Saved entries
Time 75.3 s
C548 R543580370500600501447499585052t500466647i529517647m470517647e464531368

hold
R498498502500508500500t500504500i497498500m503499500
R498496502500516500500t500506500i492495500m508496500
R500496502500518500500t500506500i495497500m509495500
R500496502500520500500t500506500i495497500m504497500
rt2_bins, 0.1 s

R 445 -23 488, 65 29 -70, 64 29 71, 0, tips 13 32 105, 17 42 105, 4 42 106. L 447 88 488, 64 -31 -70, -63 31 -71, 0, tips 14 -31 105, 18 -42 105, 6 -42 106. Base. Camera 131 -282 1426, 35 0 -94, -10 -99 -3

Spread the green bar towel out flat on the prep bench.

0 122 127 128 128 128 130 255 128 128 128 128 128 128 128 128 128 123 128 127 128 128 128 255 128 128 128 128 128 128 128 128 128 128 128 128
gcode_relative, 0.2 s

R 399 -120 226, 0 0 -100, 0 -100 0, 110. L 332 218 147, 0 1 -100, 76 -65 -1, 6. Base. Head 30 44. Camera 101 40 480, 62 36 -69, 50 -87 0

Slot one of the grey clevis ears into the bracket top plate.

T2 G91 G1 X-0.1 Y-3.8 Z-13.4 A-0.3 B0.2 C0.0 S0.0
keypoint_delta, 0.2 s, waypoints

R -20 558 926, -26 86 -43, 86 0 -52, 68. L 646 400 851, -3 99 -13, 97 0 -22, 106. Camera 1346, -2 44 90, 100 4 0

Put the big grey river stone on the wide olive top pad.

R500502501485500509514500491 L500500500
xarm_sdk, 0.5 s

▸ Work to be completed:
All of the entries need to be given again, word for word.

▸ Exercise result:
Time 75.3 s
C548 R543580370500600501447499585052t500466647i529517647m470517647e464531368

hold
R498498502500508500500t500504500i497498500m503499500
R498496502500516500500t500506500i492495500m508496500
R500496502500518500500t500506500i495497500m509495500
R500496502500520500500t500506500i495497500m504497500
rt2_bins, 0.1 s

R 445 -23 488, 65 29 -70, 64 29 71, 0, tips 13 32 105, 17 42 105, 4 42 106. L 447 88 488, 64 -31 -70, -63 31 -71, 0, tips 14 -31 105, 18 -42 105, 6 -42 106. Base. Camera 131 -282 1426, 35 0 -94, -10 -99 -3

Spread the green bar towel out flat on the prep bench.

0 122 127 128 128 128 130 255 128 128 128 128 128 128 128 128 128 123 128 127 128 128 128 255 128 128 128 128 128 128 128 128 128 128 128 128
gcode_relative, 0.2 s

R 399 -120 226, 0 0 -100, 0 -100 0, 110. L 332 218 147, 0 1 -100, 76 -65 -1, 6. Base. Head 30 44. Camera 101 40 480, 62 36 -69, 50 -87 0

Slot one of the grey clevis ears into the bracket top plate.

T2 G91 G1 X-0.1 Y-3.8 Z-13.4 A-0.3 B0.2 C0.0 S0.0
keypoint_delta, 0.2 s, waypoints

R -20 558 926, -26 86 -43, 86 0 -52, 68. L 646 400 851, -3 99 -13, 97 0 -22, 106. Camera 1346, -2 44 90, 100 4 0

Put the big grey river stone on the wide olive top pad.

R500502501485500509514500491 L500500500
xarm_sdk, 0.5 s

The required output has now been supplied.